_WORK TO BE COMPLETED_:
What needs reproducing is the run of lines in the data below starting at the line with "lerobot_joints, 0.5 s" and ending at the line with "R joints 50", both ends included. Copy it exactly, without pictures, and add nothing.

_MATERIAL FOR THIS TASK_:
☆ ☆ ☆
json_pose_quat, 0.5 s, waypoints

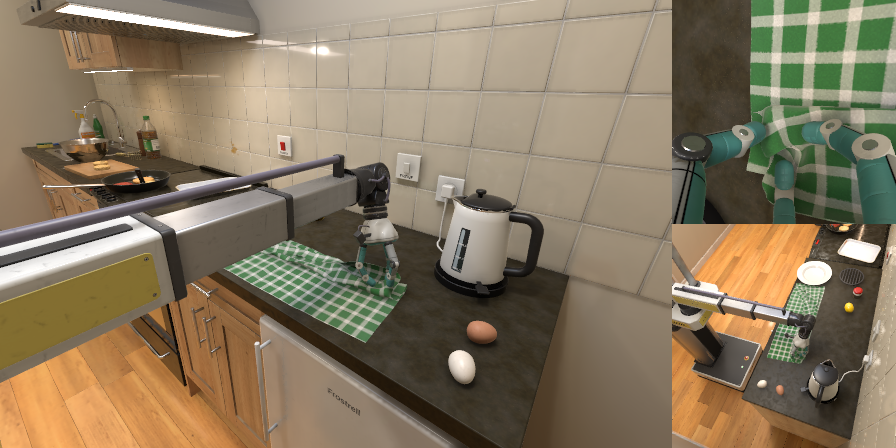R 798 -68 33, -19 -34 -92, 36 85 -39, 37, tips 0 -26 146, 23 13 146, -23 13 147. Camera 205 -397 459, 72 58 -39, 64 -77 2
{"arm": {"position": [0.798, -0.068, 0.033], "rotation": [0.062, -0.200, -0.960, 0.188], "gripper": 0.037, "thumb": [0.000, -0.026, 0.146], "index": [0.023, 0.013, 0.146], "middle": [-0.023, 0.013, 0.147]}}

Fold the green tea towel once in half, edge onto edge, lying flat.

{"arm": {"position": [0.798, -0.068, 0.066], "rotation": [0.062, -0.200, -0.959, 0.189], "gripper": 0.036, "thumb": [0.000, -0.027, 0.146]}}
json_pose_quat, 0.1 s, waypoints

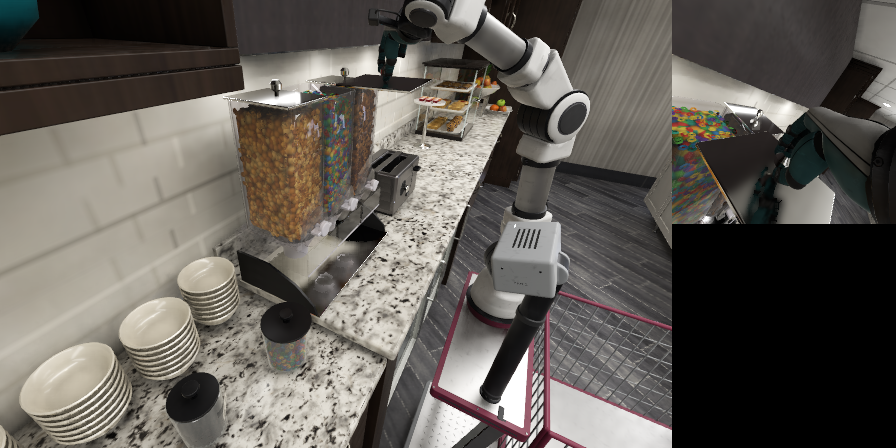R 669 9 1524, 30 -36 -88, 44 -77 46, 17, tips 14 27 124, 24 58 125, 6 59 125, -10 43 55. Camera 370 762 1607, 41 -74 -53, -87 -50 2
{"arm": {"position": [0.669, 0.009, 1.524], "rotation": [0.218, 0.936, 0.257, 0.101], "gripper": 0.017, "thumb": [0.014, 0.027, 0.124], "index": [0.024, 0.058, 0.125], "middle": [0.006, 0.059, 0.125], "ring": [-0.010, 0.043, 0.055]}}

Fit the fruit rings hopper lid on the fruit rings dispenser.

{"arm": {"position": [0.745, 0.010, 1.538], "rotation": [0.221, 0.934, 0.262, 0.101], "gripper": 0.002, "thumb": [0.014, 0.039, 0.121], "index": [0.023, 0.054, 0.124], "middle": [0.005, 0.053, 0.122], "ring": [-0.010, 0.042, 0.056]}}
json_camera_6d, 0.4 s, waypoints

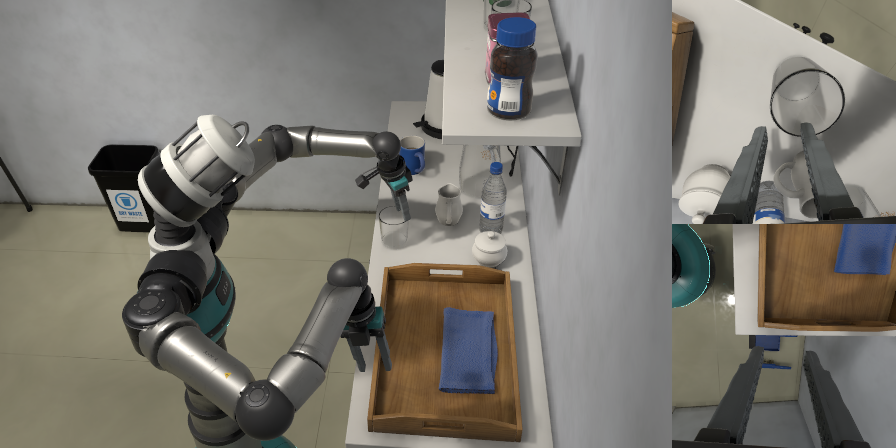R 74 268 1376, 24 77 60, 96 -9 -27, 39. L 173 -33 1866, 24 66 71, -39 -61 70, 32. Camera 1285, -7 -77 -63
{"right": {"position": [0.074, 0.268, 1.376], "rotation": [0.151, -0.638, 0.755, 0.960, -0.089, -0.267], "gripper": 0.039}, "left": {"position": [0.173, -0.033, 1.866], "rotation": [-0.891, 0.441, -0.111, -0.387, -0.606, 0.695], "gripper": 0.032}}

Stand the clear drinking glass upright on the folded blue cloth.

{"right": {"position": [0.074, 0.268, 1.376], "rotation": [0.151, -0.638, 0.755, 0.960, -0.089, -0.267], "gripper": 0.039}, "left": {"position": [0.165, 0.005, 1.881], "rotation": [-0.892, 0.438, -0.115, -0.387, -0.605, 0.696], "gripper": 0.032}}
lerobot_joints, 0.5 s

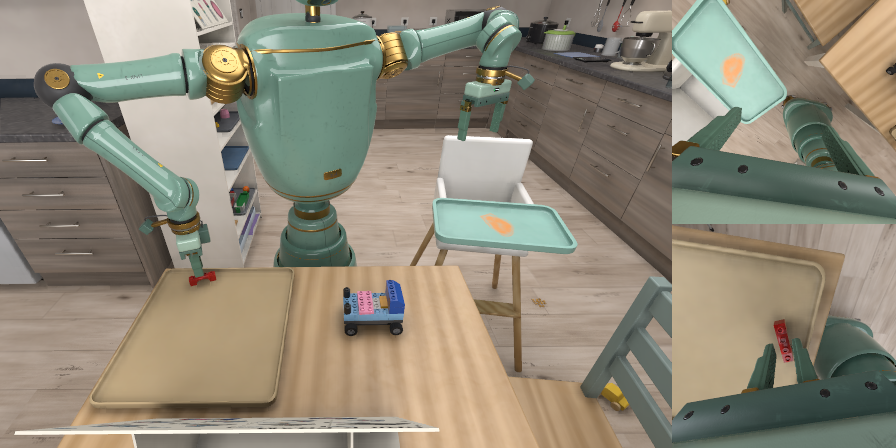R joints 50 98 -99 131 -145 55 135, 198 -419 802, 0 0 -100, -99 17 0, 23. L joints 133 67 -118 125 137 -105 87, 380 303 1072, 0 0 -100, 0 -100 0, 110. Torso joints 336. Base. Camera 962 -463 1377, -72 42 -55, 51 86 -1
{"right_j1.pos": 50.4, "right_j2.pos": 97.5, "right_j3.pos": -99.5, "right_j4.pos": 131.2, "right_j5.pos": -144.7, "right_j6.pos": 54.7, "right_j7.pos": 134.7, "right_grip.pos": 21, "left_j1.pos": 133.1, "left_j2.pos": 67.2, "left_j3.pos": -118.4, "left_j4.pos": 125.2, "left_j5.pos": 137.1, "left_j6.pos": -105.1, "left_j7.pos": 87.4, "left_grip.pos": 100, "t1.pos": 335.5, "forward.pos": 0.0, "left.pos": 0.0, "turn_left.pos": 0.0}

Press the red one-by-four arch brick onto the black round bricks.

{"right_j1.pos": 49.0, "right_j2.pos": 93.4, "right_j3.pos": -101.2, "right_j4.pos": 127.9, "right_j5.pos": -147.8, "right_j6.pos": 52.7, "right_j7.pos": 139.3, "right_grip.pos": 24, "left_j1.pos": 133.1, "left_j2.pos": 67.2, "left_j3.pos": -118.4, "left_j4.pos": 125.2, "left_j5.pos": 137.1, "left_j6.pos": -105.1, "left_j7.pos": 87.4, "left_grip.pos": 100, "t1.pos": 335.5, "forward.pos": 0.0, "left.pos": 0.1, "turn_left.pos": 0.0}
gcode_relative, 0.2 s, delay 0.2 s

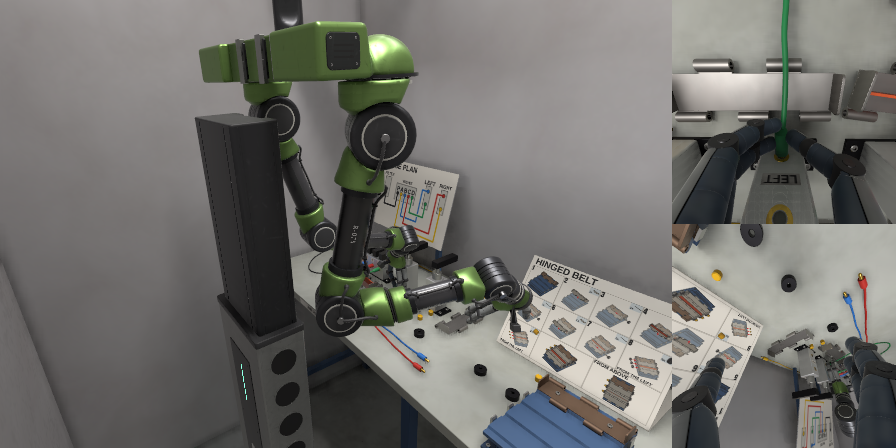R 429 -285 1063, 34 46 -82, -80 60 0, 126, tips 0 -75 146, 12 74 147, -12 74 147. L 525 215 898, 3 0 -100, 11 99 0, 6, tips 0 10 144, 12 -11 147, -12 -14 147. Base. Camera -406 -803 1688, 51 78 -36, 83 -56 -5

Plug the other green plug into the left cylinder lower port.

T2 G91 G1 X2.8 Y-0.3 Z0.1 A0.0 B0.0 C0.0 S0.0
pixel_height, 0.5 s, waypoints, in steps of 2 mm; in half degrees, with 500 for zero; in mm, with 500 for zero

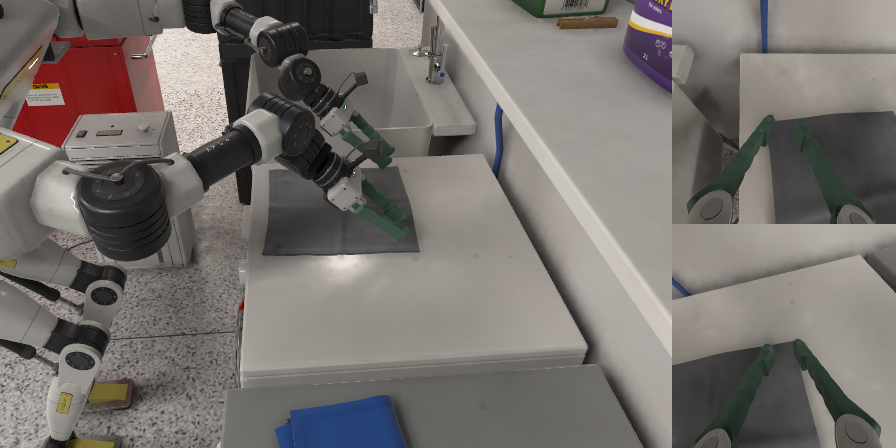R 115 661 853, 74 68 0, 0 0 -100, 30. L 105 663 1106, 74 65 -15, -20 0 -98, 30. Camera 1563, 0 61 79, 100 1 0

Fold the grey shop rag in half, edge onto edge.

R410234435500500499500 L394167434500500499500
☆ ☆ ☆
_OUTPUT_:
lerobot_joints, 0.5 s

R joints 50 98 -99 131 -145 55 135, 198 -419 802, 0 0 -100, -99 17 0, 23. L joints 133 67 -118 125 137 -105 87, 380 303 1072, 0 0 -100, 0 -100 0, 110. Torso joints 336. Base. Camera 962 -463 1377, -72 42 -55, 51 86 -1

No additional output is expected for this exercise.